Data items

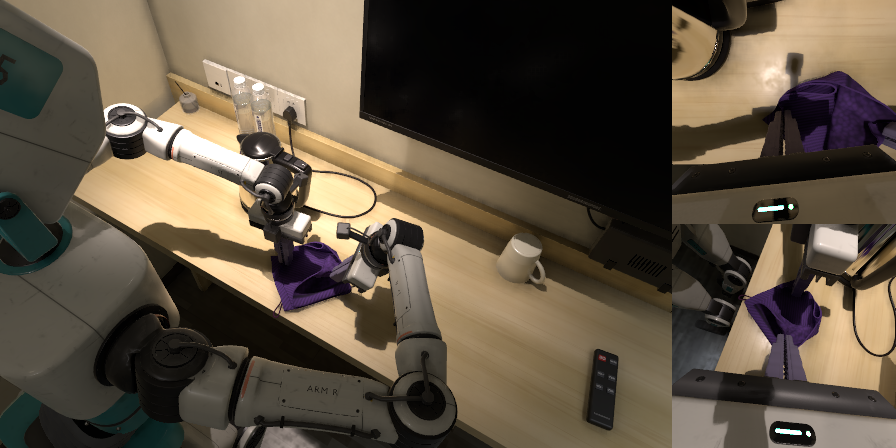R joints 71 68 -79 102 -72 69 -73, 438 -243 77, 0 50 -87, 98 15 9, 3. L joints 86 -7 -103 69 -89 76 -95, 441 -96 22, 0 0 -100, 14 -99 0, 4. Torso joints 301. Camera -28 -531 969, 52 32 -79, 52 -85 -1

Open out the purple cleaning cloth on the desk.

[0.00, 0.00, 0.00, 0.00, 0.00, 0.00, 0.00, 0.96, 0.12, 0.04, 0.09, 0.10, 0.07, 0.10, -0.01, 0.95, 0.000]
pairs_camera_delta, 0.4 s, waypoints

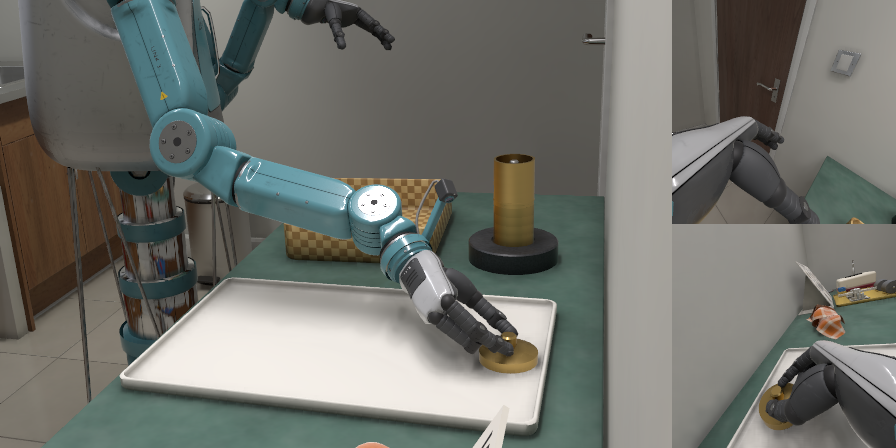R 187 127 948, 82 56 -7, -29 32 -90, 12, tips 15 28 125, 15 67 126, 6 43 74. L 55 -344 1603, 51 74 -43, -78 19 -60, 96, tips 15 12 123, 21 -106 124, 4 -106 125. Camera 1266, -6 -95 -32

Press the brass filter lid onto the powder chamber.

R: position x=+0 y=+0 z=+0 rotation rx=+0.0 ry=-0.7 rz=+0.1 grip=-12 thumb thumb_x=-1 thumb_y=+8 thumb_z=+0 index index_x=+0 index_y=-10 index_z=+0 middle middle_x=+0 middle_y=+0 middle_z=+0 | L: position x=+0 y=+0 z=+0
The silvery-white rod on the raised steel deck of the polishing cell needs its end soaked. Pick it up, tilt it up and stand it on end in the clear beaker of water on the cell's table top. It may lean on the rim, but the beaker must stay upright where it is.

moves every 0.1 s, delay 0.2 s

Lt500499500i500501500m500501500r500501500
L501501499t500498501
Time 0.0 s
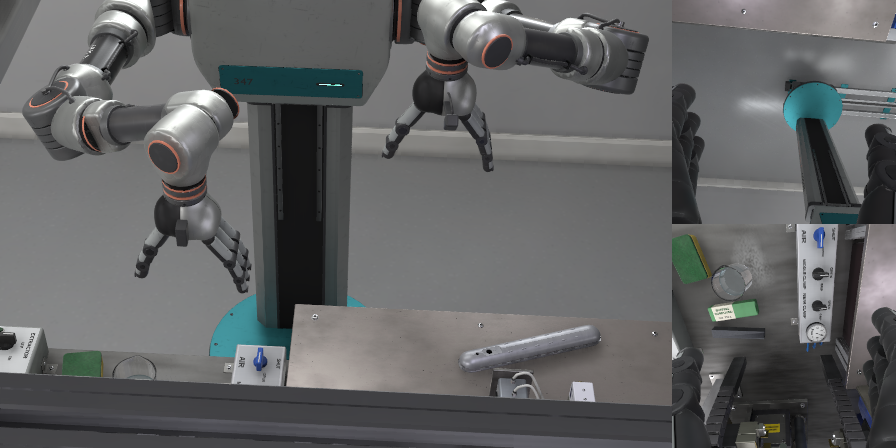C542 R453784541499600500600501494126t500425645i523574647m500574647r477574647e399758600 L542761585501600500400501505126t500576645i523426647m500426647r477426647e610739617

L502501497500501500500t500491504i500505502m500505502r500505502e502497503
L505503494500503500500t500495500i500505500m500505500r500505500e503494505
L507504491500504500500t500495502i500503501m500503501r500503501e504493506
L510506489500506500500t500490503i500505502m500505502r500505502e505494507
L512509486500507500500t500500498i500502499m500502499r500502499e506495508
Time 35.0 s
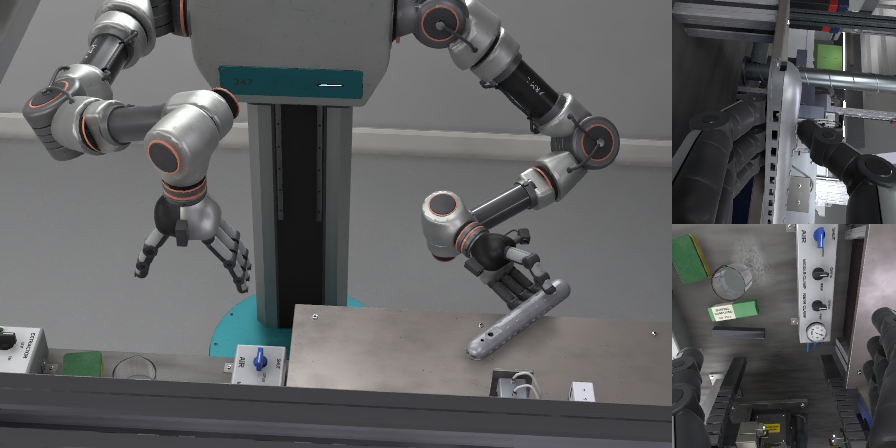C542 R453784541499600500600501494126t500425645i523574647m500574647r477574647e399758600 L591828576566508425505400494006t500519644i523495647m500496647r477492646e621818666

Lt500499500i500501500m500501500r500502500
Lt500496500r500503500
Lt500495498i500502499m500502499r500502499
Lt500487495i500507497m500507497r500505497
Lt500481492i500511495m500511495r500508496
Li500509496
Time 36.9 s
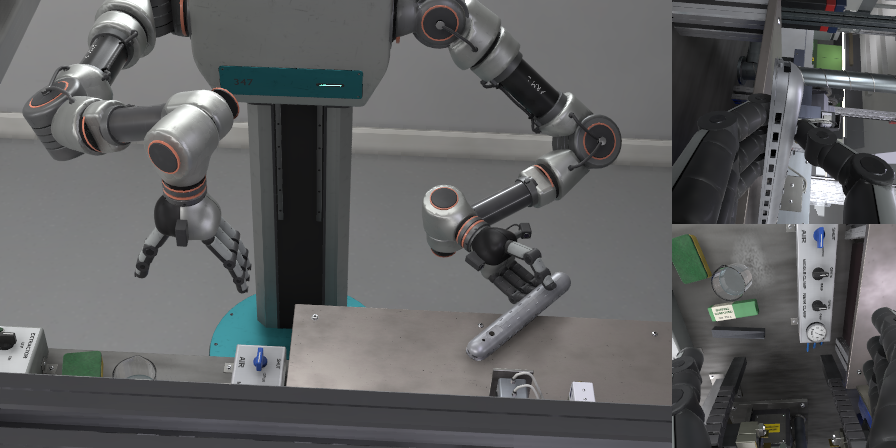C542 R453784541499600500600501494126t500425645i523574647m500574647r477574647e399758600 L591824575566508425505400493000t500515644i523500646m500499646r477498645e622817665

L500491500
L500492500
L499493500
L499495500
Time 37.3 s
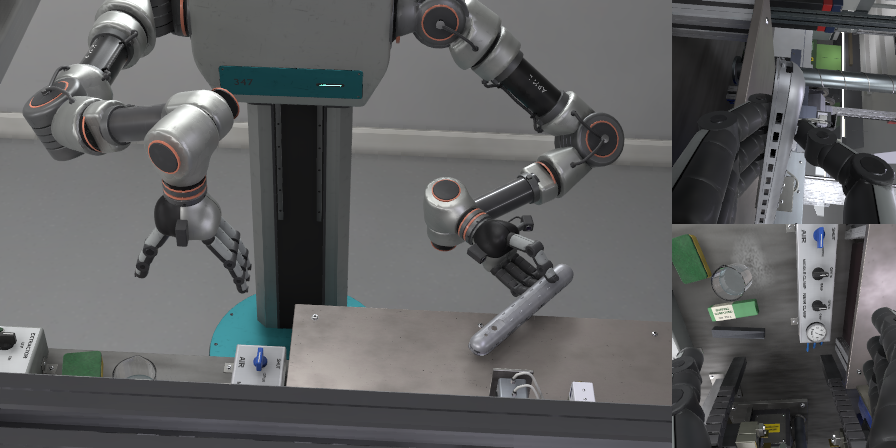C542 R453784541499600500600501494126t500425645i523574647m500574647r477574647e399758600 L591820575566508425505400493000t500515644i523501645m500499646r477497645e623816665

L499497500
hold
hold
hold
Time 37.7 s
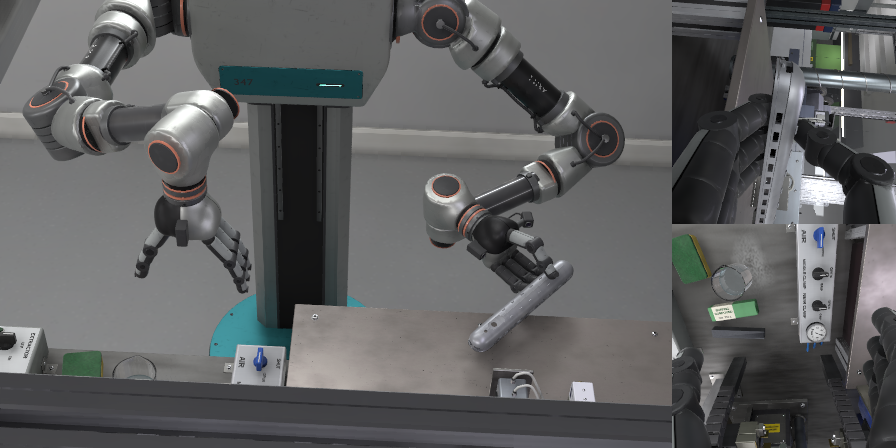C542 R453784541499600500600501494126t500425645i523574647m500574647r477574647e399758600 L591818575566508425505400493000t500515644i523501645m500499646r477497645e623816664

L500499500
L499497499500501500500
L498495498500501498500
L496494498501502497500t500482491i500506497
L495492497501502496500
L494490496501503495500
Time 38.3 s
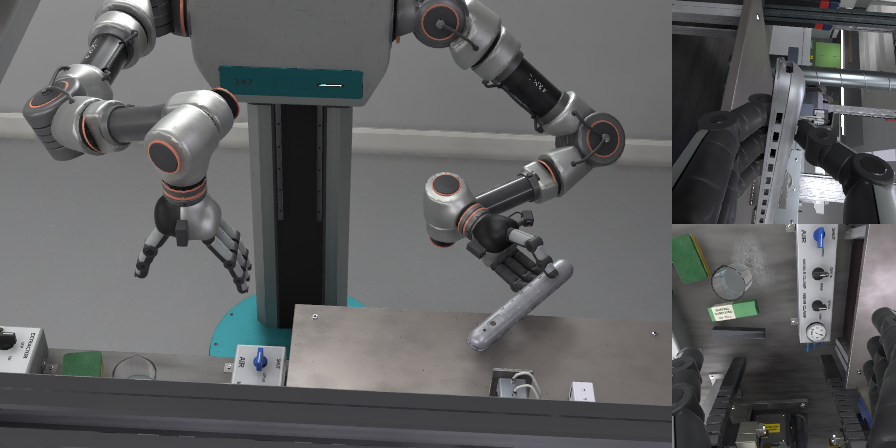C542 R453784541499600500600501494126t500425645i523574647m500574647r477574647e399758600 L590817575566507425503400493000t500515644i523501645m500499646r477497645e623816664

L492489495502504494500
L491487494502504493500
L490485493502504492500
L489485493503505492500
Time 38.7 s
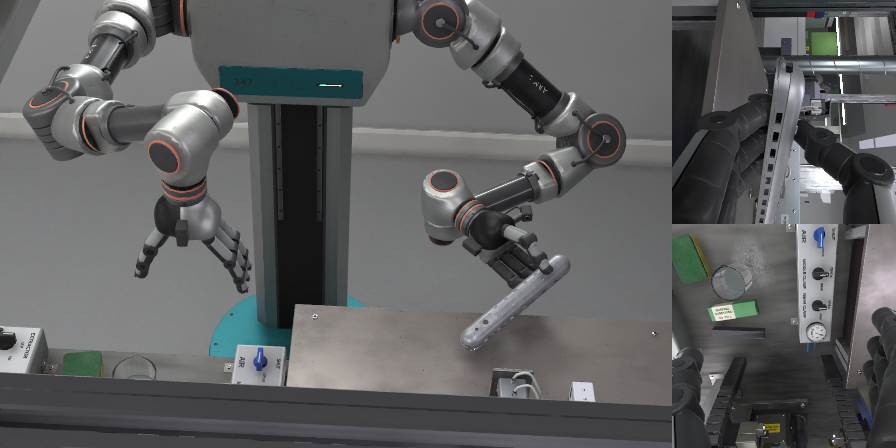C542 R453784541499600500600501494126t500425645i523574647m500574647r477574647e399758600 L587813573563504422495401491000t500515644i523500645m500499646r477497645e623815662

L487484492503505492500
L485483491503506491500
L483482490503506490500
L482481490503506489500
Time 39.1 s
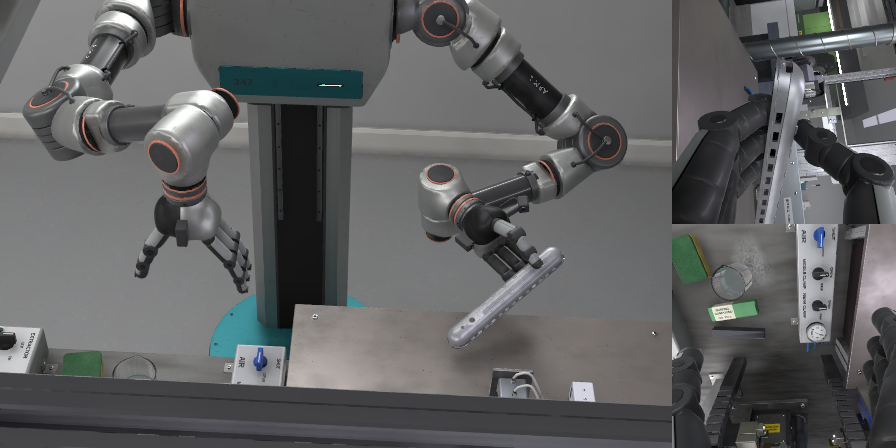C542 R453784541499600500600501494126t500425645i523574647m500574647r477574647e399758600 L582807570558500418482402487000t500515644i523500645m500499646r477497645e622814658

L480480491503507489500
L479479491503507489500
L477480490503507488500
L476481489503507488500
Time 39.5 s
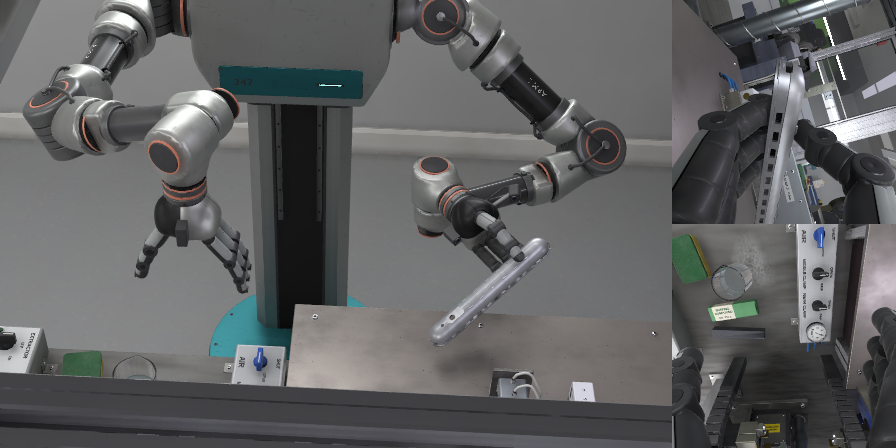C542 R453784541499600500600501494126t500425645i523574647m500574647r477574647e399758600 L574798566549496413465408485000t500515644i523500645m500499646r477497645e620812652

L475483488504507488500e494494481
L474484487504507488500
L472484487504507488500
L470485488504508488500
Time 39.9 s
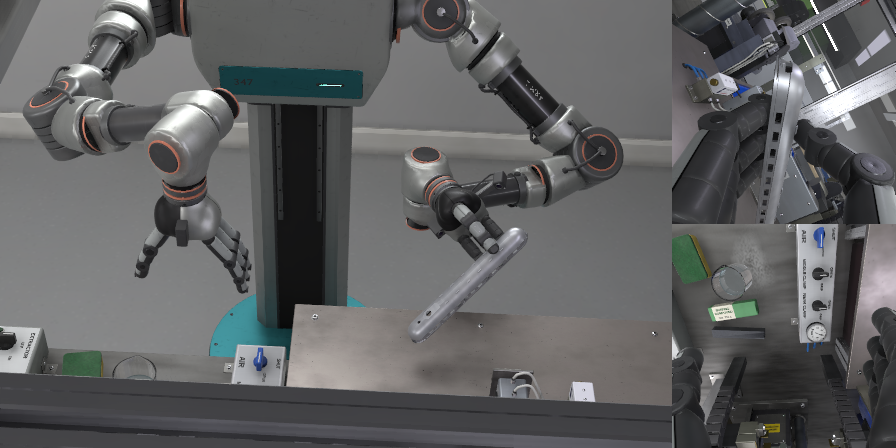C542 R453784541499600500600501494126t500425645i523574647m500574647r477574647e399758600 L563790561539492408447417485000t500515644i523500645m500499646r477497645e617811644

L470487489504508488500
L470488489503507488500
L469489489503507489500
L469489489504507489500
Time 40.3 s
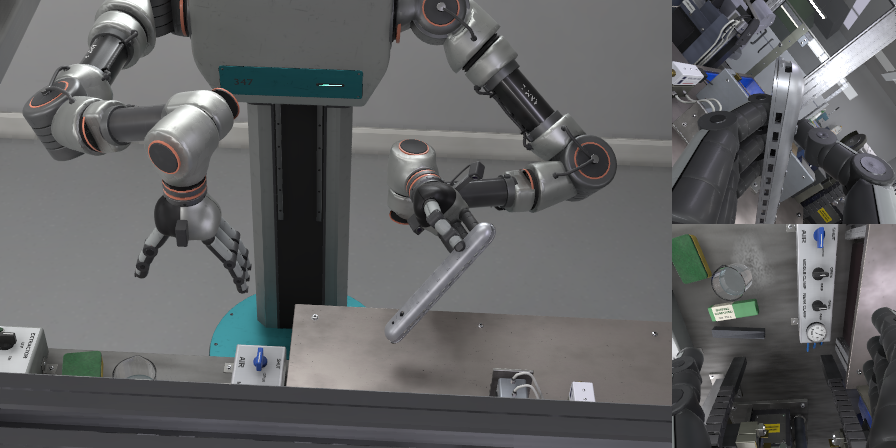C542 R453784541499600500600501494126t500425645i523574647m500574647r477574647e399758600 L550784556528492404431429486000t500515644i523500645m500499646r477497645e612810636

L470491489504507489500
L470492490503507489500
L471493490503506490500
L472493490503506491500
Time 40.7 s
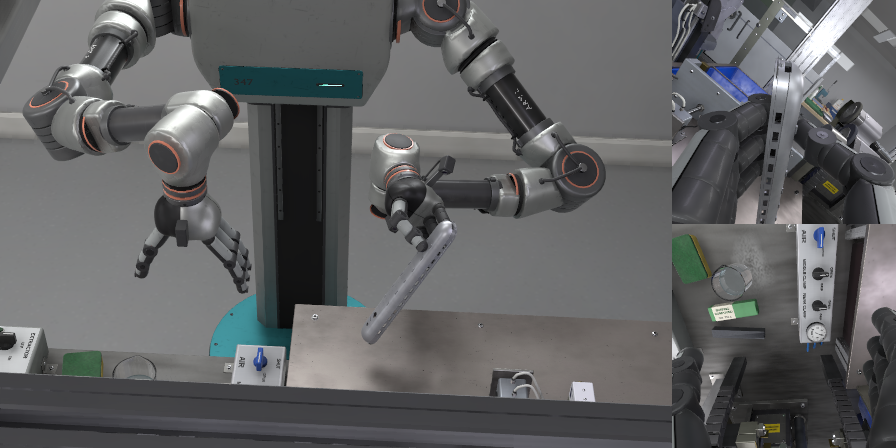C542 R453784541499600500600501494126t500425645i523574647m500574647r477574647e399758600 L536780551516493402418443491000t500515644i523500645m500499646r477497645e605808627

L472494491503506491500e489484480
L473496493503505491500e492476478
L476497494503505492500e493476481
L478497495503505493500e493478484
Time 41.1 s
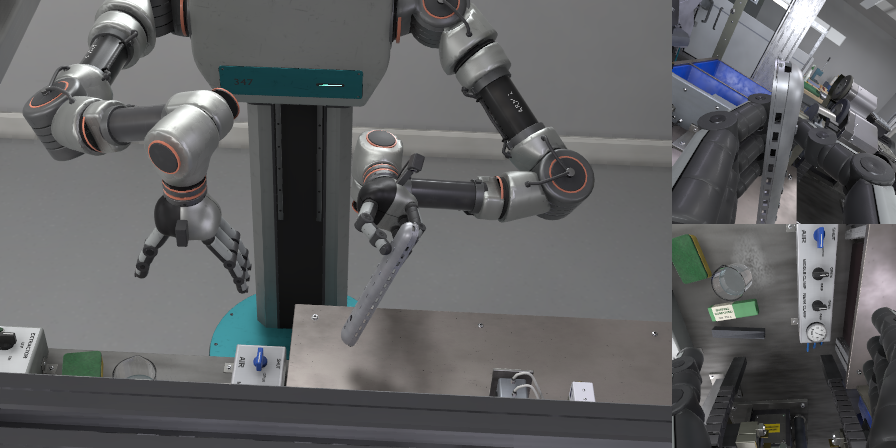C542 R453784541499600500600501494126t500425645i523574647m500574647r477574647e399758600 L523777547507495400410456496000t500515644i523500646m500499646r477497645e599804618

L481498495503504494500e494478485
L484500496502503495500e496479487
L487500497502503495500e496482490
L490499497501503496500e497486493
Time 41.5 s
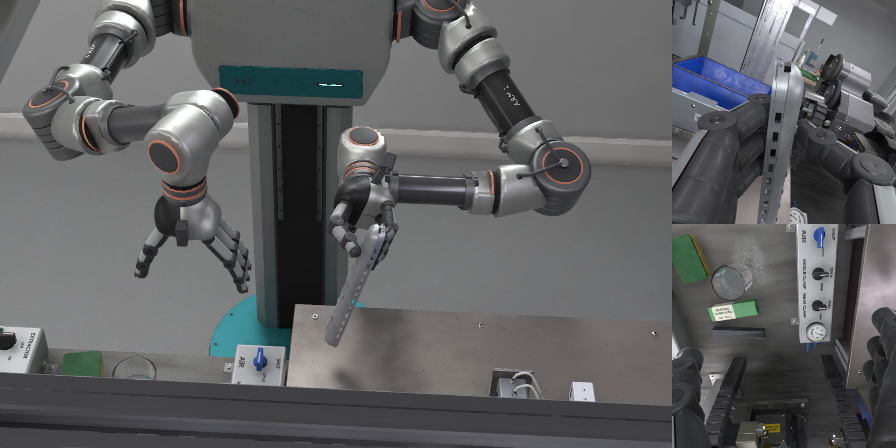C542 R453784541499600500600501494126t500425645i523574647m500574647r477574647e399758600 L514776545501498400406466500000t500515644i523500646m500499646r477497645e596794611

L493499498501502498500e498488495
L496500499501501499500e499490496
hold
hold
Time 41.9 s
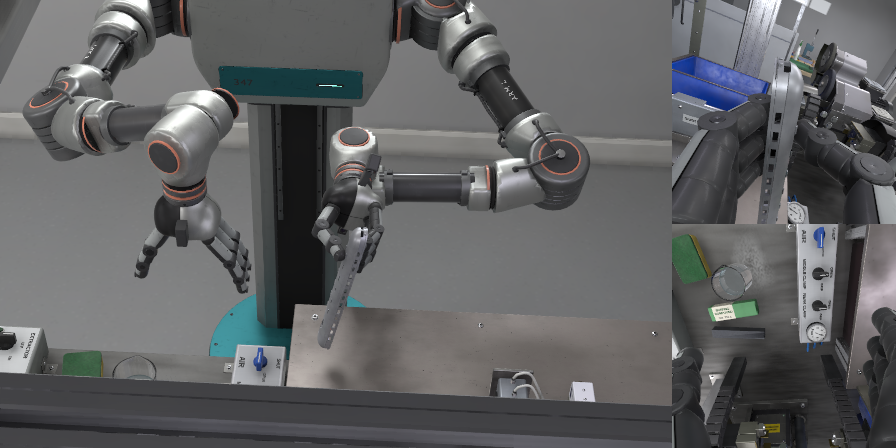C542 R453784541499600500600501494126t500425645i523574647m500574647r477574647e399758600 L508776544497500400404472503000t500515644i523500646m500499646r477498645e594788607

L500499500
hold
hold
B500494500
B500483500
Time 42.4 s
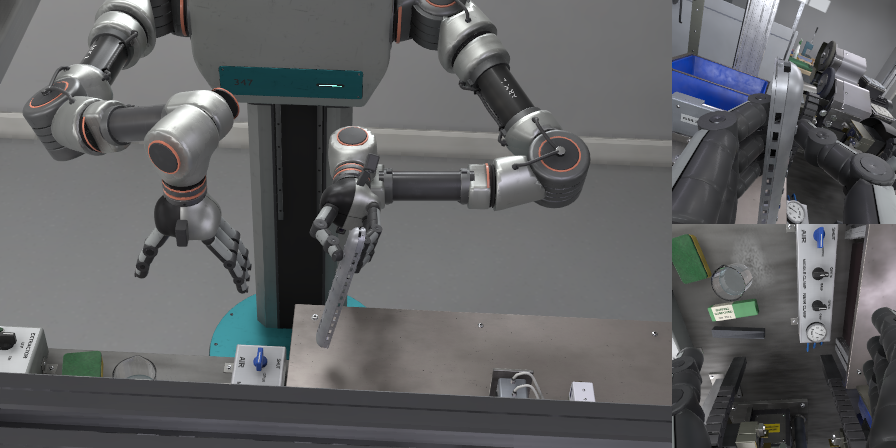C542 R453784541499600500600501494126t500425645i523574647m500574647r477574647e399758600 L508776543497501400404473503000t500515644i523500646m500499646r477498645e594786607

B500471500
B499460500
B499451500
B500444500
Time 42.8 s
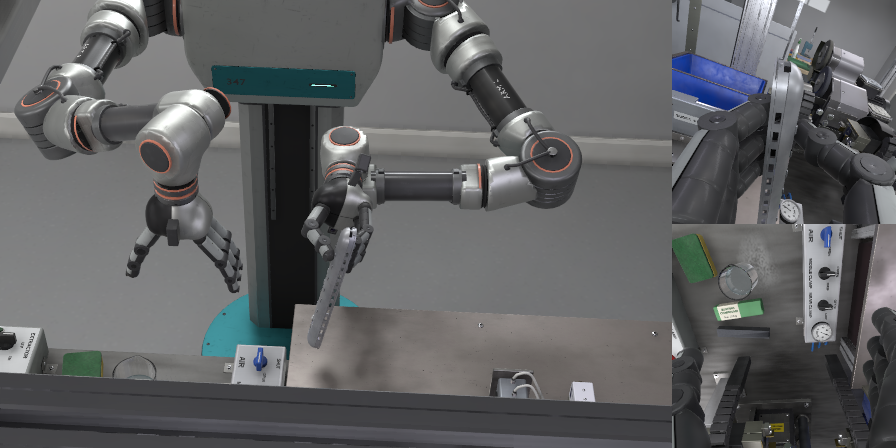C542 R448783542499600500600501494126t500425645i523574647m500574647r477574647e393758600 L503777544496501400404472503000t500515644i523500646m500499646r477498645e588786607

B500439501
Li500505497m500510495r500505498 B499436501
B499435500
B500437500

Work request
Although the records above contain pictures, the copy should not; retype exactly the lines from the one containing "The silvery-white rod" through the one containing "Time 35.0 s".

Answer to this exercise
The silvery-white rod on the raised steel deck of the polishing cell needs its end soaked. Pick it up, tilt it up and stand it on end in the clear beaker of water on the cell's table top. It may lean on the rim, but the beaker must stay upright where it is.

moves every 0.1 s, delay 0.2 s

Lt500499500i500501500m500501500r500501500
L501501499t500498501
Time 0.0 s
C542 R453784541499600500600501494126t500425645i523574647m500574647r477574647e399758600 L542761585501600500400501505126t500576645i523426647m500426647r477426647e610739617

L502501497500501500500t500491504i500505502m500505502r500505502e502497503
L505503494500503500500t500495500i500505500m500505500r500505500e503494505
L507504491500504500500t500495502i500503501m500503501r500503501e504493506
L510506489500506500500t500490503i500505502m500505502r500505502e505494507
L512509486500507500500t500500498i500502499m500502499r500502499e506495508
Time 35.0 s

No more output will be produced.